Simplified points (LatLon[]).

Raises:

• LimitError - Lat- and/or longitudinal delta exceeds the limit, see function pygeodesy3.equirectangular_.
• ValueError - Tolerance distance or radius too small.

Reumann-Witkam (RW) simplification of a path of LatLon points.

Eliminates any points too close together or within the given pipe tolerance along an edge.

Arguments:

• points - Path points (LatLon[]).
• pipe - Pipe radius, half-width (meter, same units as radius).
• radius - Mean earth radius (meter).
• shortest - If True use the shortest otherwise the perpendicular distance (bool).
• indices - If True return the simplified point indices instead of the simplified points (bool).
• options - Optional keyword arguments passed thru to function pygeodesy3.equirectangular_.

Returns:

Simplified points (LatLon[]).

Raises:

• LimitError - Lat- and/or longitudinal delta exceeds the limit, see function pygeodesy3.equirectangular_.
• ValueError - Tolerance pipe or radius too small.

Visvalingam-Whyatt (VW) simplification of a path of LatLon points.

Eliminates any points too close together or with a triangular area not exceeding the given area tolerance squared.

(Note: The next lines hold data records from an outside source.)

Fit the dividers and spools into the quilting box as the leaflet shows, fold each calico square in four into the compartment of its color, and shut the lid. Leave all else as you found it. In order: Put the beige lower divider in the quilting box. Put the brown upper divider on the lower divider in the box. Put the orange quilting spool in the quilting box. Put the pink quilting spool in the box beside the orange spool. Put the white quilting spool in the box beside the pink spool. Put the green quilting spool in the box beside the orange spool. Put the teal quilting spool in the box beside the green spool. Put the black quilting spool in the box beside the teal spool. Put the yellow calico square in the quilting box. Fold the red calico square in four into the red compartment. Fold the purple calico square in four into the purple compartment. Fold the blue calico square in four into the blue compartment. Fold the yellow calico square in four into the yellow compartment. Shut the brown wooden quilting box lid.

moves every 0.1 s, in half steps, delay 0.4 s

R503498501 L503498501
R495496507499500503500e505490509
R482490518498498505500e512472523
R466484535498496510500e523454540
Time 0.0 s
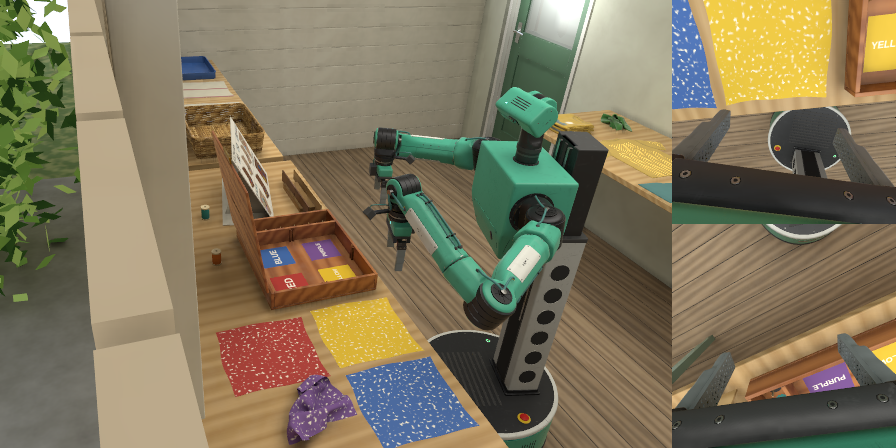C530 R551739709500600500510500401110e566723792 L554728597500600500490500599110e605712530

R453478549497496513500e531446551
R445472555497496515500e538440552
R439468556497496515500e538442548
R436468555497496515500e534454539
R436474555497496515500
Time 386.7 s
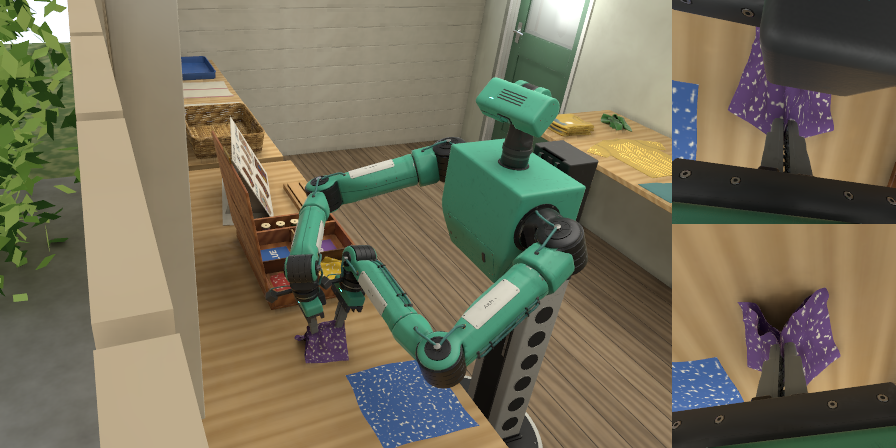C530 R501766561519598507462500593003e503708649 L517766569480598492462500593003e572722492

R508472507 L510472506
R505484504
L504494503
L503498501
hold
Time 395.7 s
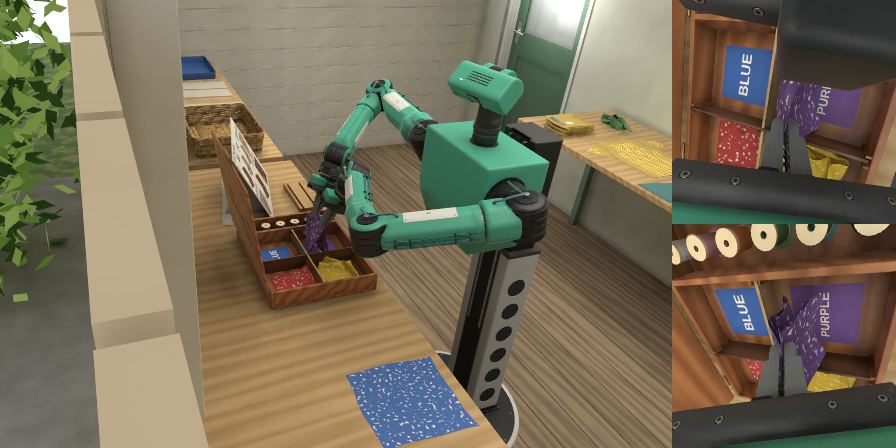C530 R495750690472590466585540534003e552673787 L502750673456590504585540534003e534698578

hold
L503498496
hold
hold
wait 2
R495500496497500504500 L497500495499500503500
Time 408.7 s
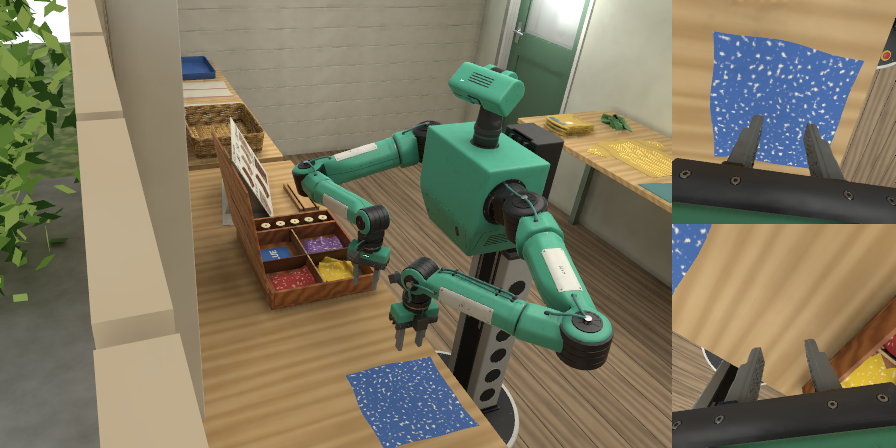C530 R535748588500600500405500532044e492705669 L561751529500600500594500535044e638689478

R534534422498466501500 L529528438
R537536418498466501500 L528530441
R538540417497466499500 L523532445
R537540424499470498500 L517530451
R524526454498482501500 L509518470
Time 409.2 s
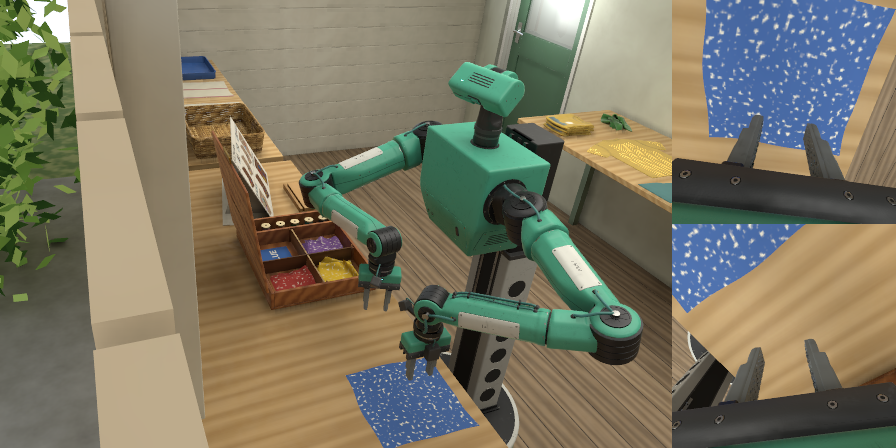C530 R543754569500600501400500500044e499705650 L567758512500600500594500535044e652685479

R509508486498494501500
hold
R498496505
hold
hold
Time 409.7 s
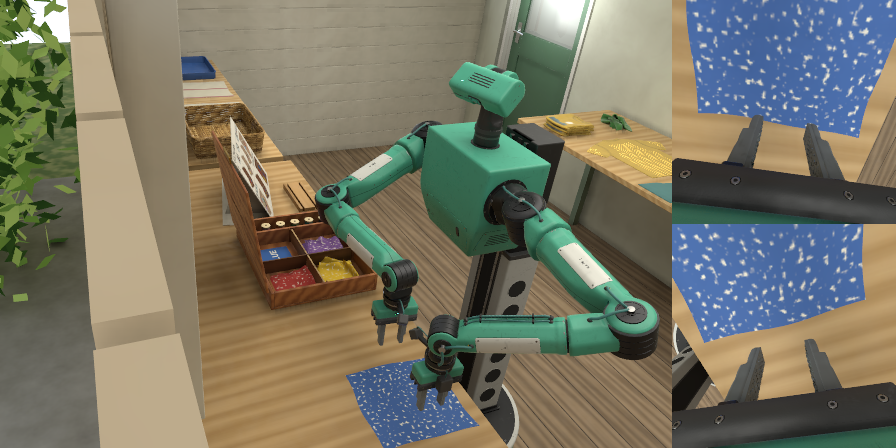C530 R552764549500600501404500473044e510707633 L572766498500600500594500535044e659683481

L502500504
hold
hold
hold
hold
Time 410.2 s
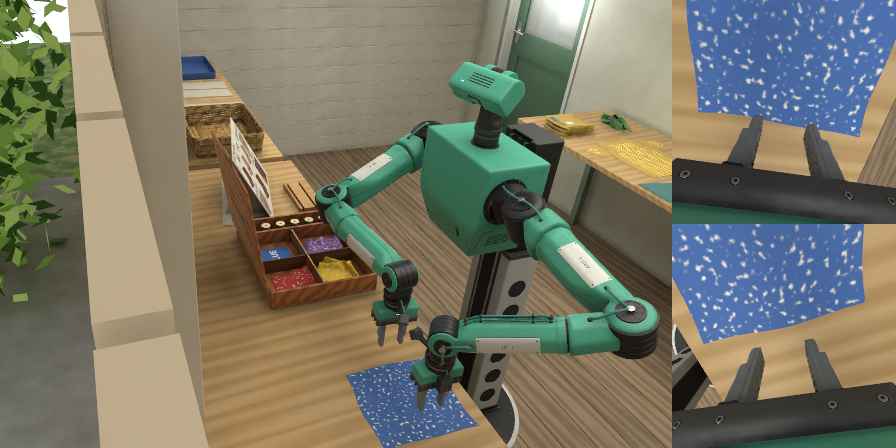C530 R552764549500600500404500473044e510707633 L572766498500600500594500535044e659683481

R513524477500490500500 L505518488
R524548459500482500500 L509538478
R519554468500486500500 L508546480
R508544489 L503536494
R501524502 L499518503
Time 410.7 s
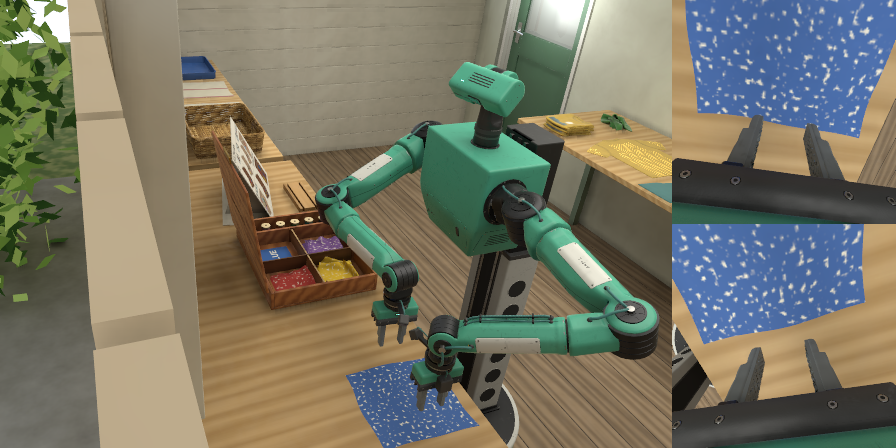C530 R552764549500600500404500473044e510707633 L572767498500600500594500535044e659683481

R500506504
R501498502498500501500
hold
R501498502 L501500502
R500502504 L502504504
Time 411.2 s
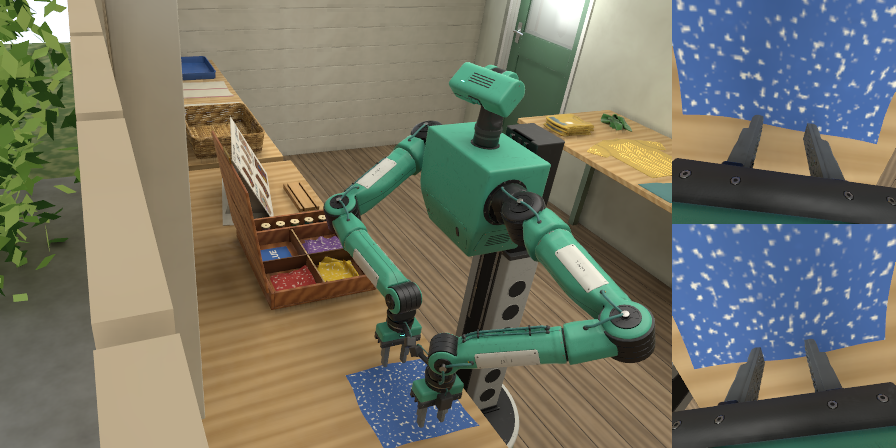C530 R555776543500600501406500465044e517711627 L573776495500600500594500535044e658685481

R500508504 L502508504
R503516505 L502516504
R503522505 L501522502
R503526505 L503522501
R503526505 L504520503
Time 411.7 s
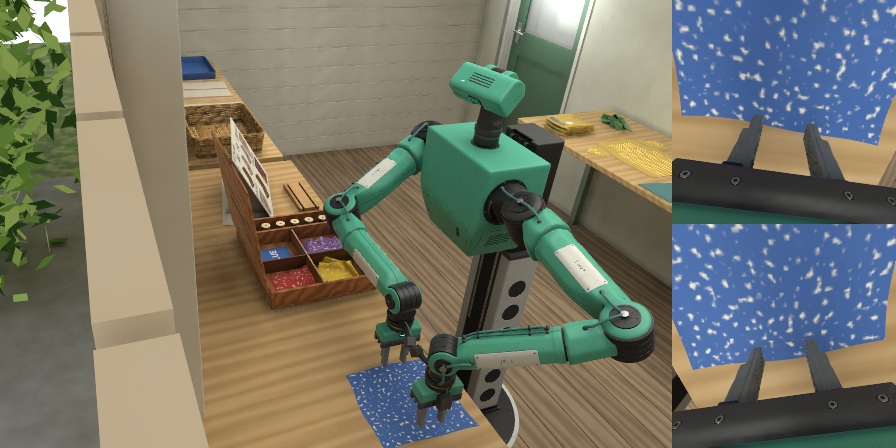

This VW method exhaustively searches for the single point with the smallest triangular area, resulting in worst-case complexity O(n**2) where n is the number of points.

Arguments:

• points - Path points (LatLon[]).
• area - Tolerance (meter, same units as radius).
• radius - Mean earth radius (meter).
• attr - Optional, points attribute to save the area value (str).
• indices - If True return the simplified point indices instead of the simplified points (bool).
• options - Optional keyword arguments passed thru to function pygeodesy3.equirectangular_.

Returns:

Simplified points (LatLon[]).

Raises:

• AttributeError - If an attr is specified for Numpy2 points.
• LimitError - Lat- and/or longitudinal delta exceeds the limit, see function pygeodesy3.equirectangular_.
• ValueError - Tolerance area or radius too small.

Modified Visvalingam-Whyatt (VWm) simplification of a path of LatLon points.

Eliminates any points too close together or with a triangular area not exceeding the given area tolerance squared.

This VWm method removes all points with a triangular area below the tolerance in each iteration, significantly reducing the run time (but producing results different from the original VW method).

Arguments:

• points - Path points (LatLon[]).
• area - Tolerance (meter, same units as radius).
• radius - Mean earth radius (meter).
• attr - Optional, points attribute to save the area value (str).
• indices - If True return the simplified point indices instead of the simplified points (bool).
• options - Optional keyword arguments passed thru to function pygeodesy3.equirectangular_.

Returns:

Simplified points (LatLon[]).

Raises:

• AttributeError - If an attr is specified for Numpy2 points.
• LimitError - Lat- and/or longitudinal delta exceeds the limit, see function pygeodesy3.equirectangular_.
• ValueError - Tolerance area or radius too small.